Once they were grown, 10 of 29 male salmon who got the injections produced trout sperm, called milt.
Here's the bigger surprise: Injecting the male cells into female salmon sometimes worked, too, prompting five female salmon to ovulate trout eggs. That's a scientific first, Yoshizaki said.
The stem cells were still primitive enough to switch gears from sperm-producers to egg-producers when they wound up inside female organs, explained Idaho's Cloud.
Then Yoshizaki used the salmon-grown trout sperm to fertilize both wild trout eggs and the salmon-grown trout eggs. DNA testing confirmed that all the dozens of resulting baby fish were pure trout, he reported.
Moreover, those new trout grew up able to reproduce.
Those first experiments, funded by a Japanese research institute, used still fairly plentiful species to develop the technique.
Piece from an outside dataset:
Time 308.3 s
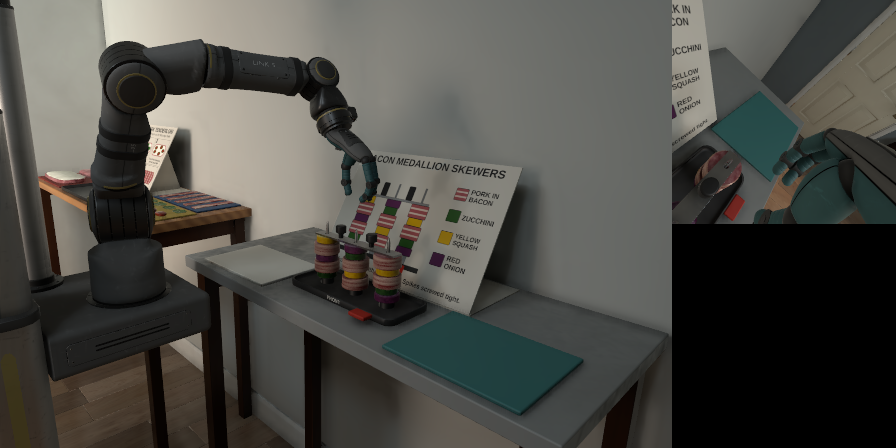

Now comes Idaho's attempt to prove if the method is really useful in trying to produce the endangered sockeye salmon.
Last January, Yoshizaki helped University of Idaho scientists collect and freeze immature sperm tissue from young sockeye salmon being raised at a state-run hatchery. Next month, he'll be back to help Cloud thaw the tissue and implant it into sterile rainbow trout.
In Japan, Yoshizaki is focused on bluefin tuna, noting that standard "marine ranching" techniques are difficult for tuna that can reach man-size.
He has begun experiments into how to produce baby tuna from mackerel, which are nearly a thousand times smaller than adult tuna. If it works, "we can save space, cost and labor," he predicted in an e-mail interview.